Pasal 26
BAB 6 — PENGAWASAN, PELAPORAN DAN EVALUASI
(1) Setiap PPNS yang menggunakan Senjata Api Dinas dengan melakukan tembakan peringatan dan/atau tembakan langsung, harus membuat laporan insidentil atas terjadinya peristiwa tersebut. (2) Laporan insidentil sebagaimana dimaksud pada ayat (1)

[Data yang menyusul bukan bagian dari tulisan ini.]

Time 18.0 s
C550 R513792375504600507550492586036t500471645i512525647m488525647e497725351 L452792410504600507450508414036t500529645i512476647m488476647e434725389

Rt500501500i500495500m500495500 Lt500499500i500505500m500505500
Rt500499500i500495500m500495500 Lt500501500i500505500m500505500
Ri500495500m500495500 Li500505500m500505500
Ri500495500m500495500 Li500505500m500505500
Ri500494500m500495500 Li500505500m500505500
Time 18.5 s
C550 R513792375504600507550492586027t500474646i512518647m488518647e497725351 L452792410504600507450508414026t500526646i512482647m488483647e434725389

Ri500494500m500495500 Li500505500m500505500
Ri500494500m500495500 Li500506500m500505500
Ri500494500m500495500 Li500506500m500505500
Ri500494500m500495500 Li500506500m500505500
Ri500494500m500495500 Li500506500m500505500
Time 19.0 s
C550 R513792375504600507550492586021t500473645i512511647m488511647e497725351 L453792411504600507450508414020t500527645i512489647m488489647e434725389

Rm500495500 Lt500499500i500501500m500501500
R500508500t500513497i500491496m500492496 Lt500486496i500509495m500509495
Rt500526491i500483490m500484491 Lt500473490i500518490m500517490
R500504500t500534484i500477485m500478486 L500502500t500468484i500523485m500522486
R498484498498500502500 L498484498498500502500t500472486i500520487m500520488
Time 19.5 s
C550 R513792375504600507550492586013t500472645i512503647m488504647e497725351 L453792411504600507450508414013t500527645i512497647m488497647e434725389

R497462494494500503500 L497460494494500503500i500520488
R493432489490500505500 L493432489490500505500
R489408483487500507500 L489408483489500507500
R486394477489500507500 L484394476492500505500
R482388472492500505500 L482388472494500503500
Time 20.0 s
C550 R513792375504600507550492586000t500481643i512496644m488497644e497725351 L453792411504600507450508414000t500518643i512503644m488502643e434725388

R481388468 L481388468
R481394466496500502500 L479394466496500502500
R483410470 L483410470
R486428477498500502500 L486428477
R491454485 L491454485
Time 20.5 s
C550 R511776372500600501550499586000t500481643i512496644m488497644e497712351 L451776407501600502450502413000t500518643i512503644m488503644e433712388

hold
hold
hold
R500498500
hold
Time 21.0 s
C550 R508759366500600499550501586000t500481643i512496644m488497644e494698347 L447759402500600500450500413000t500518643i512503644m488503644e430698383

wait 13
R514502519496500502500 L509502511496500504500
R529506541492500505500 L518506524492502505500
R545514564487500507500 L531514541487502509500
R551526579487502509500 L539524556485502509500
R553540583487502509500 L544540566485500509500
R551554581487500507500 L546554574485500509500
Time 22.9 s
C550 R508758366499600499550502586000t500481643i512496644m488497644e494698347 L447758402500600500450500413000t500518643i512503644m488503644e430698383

berisi: a. identitas pemegang Senjata Api Dinas; b. identitas Senjata Api Dinas (jenis, merek, Kaliber, dan nomor Senjata Api Dinas); c. jumlah Amunisi yang digunakan; d. sifat kejadian; e. tempat dan waktu kejadian; f. uraian singkat peristiwa atau kejadian; g. alasan/pertimbangan Penggunaan Senjata Api Dinas; h. akibat dan permasalahan yang ditimbulkan; dan i. keterangan (hal-hal lain yang dianggap perlu untuk dilaporkan). (3) Laporan insidentil dibuat oleh PPNS yang menggunakan Senjata Api Dinas dan disampaikan kepada Direktur pada saat pelaksanaan tugas atau paling lambat 1 (satu) hari setelah kejadian. (4) Setelah menerima laporan insidentil sebagaimana dimaksud pada ayat (3), Direktur menyampaikan laporan kepada Direktur Jenderal dan/atau kementerian atau Lembaga pemerintah non kementerian terkait sesuai dengan ketentuan peraturan perundang-undangan.